Sementara itu, di Kendari sebagai ibu kota provinsi, peristiwa di Butur ini ikut jadi bahan diskusi hangat di warung kopi dan grup WhatsApp warga. “Kalau kejadian begini di Teluk Kendari, bagaimana kesiapan kita?” tanya salah satu warga yang sering melintas di kawasan wisata bahari. Pertanyaan ini menggema sampai ke telinga pegiat kebencanaan yang selama ini aktif mengawal isu-isu keselamatan transportasi air.
Harapan Keluarga dan Langkah Lanjut Pencarian
Di tengah semua geger ini, keluarga korban memilih berpegang pada harapan terakhir. Setiap kali perahu SAR kembali ke darat, mereka berdiri, menatap tajam seolah mencari sosok yang mereka kenal. Tapi begitu petugas menggeleng pelan, air mata kembali jatuh. Kassian, suasana bikin kita semua elus dada mi di lokasi.
Pihak Basarnas sendiri menegaskan operasi akan terus dilanjutkan sesuai standar durasi pencarian orang hilang di laut.

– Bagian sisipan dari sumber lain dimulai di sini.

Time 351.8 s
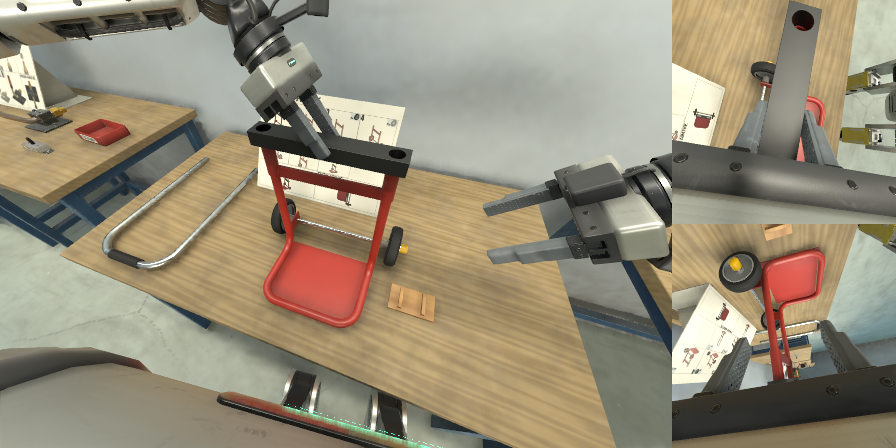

Jika sampai hari keberapa belum ada hasil, biasanya akan ada evaluasi menyeluruh. Namun untuk saat ini, fokus utama tetap satu: menemukan korban, apapun kondisinya, demi memberi kepastian bagi keluarga.
Warga Butur dan sekitarnya diimbau untuk segera melapor jika melihat benda atau tanda-tanda yang berpotensi terkait dengan korban di sepanjang garis pantai. “Jangan tunda-tunda, lihat sedikit yang mencurigakan langsung lapor toh, itu bisa jadi petunjuk penting,” tegas aparat di posko.
Warga Kota Lulo, kita sama-sama doakan semoga operasi pencarian pria hilang di Butur ini segera membuahkan hasil. Laut terlihat tenang, tapi menyimpan misteri yang dalam. Mantap djiwa kalau semua pihak bisa saling bantu dan jaga keselamatan, supaya kejadian mencekam begini tidak terulang lagi, di?